MARK HADDON, El curioso incidente del perro a media noche.


La semana empieza de puta pena. No sólo me toca repartir publicidad en la zona más grande, además me toca hacerlo con el nuevo. Vaya alelado. Sí, lo he entendido, decía. Y luego no sabía coger ni la propaganda. Esto hay que buzonearlo dentro, le explicaba, y lo demás lo dejas en la cesta de fuera. Pero es que me echan la bronca si lo dejo dentro, los vecinos dicen que para eso está la cesta. Ya sé pedazo de mamón, me quedé con ganas de decirle, que te echan la bronca, y la mayoría ni te abren. No te jode. Pero es eso o a la puta calle, eso sí se lo dije. Y eso sí lo entendió. Hemos metido dos horas extras y no creo que me las paguen. Me cago en mi sombra.


Hoy he comenzado en un trabajo nuevo. Mi compañero me lo ha explicado todo bastante bien. Estaba cansado por el trabajo, pero ha tenido paciencia. Y yo creo que no lo he hecho mal. Cuando he llegado a casa mi madre me tenía preparado un postre riquísimo para cenar. Y mi padre no paraba de preguntarme cómo me había sentido. Me he sentido bien y se lo he dicho. 

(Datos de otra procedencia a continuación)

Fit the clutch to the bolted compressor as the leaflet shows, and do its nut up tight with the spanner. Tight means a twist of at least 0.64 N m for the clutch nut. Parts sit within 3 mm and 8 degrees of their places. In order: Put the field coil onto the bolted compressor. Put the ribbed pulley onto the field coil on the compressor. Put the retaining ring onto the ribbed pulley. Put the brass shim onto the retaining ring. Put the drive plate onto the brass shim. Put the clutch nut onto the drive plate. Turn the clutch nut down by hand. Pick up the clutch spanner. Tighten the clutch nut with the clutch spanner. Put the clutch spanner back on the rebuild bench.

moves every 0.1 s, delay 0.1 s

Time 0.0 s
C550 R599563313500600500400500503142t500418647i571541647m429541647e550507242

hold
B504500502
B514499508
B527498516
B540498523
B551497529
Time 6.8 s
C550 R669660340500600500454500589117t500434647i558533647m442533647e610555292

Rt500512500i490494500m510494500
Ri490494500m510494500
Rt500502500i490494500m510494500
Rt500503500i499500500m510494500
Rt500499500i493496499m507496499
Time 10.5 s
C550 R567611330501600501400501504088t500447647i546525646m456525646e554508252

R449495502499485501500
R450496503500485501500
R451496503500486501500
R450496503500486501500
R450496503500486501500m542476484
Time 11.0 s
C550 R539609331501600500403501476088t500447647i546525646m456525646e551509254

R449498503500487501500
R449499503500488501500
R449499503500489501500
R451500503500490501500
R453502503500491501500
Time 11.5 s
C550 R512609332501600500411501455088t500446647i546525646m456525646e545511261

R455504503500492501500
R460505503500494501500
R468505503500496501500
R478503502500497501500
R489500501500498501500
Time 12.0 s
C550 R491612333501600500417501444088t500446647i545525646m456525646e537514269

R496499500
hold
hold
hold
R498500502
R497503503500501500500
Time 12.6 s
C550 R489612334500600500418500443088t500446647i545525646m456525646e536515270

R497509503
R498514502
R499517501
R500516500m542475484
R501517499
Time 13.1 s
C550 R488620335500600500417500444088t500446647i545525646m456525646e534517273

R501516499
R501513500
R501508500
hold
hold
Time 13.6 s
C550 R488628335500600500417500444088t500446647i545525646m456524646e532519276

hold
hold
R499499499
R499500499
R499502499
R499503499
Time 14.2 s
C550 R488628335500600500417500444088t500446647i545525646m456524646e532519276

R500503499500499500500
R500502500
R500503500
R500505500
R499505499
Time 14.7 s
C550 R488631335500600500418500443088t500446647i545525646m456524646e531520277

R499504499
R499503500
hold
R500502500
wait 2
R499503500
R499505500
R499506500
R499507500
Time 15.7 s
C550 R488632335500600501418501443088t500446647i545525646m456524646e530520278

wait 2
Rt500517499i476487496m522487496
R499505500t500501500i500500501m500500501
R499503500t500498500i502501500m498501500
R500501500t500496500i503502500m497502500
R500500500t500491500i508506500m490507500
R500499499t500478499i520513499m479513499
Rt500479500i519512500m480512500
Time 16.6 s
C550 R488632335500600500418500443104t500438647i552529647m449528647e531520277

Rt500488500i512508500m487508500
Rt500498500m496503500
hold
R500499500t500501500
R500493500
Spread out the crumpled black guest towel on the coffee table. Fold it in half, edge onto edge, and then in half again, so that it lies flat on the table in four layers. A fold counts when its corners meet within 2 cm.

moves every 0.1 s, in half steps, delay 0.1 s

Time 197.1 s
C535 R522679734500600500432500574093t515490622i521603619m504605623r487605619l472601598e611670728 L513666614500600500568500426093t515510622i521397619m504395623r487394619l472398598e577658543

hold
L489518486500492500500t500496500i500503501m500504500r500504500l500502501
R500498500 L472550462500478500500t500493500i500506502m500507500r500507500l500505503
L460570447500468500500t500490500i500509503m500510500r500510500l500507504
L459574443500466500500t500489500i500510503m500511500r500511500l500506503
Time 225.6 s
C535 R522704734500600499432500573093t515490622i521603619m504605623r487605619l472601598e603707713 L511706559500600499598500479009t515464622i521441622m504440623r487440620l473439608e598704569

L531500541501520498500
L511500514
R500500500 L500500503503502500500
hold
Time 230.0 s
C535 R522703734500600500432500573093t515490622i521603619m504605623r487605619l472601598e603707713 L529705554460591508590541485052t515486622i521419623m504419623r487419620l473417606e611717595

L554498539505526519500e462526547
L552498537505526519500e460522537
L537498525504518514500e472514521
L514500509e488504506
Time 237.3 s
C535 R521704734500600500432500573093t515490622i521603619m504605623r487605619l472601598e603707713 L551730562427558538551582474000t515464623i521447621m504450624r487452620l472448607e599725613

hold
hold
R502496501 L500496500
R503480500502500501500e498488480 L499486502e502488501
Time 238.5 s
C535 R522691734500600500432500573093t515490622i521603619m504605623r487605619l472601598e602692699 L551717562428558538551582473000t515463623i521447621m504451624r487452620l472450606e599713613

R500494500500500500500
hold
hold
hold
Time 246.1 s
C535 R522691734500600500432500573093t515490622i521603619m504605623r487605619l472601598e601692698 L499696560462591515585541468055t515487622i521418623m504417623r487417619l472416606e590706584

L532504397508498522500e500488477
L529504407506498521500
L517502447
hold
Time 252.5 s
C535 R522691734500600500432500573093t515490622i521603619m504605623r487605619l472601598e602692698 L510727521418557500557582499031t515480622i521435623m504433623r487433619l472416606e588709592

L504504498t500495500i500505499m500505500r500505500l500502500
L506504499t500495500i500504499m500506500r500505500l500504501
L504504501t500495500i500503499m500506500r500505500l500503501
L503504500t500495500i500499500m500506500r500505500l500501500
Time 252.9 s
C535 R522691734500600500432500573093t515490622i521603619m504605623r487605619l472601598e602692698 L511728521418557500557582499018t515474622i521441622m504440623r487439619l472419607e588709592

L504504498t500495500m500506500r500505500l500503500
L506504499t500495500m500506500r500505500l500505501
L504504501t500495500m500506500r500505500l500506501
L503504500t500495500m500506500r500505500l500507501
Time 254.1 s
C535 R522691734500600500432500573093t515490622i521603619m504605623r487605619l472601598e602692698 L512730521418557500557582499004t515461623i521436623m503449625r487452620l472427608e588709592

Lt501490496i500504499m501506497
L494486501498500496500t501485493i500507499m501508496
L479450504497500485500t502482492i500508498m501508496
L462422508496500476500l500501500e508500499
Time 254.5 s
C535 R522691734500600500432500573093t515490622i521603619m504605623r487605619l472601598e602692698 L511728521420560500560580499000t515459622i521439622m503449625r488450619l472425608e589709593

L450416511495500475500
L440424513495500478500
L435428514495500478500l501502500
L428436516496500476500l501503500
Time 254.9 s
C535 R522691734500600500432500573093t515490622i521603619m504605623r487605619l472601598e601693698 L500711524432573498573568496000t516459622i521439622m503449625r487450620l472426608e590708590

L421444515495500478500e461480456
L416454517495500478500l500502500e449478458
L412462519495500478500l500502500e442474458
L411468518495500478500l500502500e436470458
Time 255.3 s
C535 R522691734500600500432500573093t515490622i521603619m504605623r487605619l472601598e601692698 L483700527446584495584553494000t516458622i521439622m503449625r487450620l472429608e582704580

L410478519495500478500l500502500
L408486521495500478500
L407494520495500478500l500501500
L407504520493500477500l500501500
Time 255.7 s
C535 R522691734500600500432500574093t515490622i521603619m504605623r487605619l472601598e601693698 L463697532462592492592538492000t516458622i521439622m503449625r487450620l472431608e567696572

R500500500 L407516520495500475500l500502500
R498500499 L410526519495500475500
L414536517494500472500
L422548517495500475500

Estoy reventado. Joder. No paro de hacer portales, creo que he hecho más que nunca. Y la empresa no pone a alguien que nos ayude. Tú eres veterano, eres el más rápido, me dicen. Se creen que me van a contentar con esos halagos, todo por ahorrarse un trabajador y recibir una puta subvención. Tres horas extras, aunque hoy sí nos las pagan. Qué lío se ha hecho el chaval. No sé si hice bien en mandarlo para casa y terminarlo yo, pero si no, en vez de estar en el bar viendo el partido todavía estoy trabajando. Su puta madre.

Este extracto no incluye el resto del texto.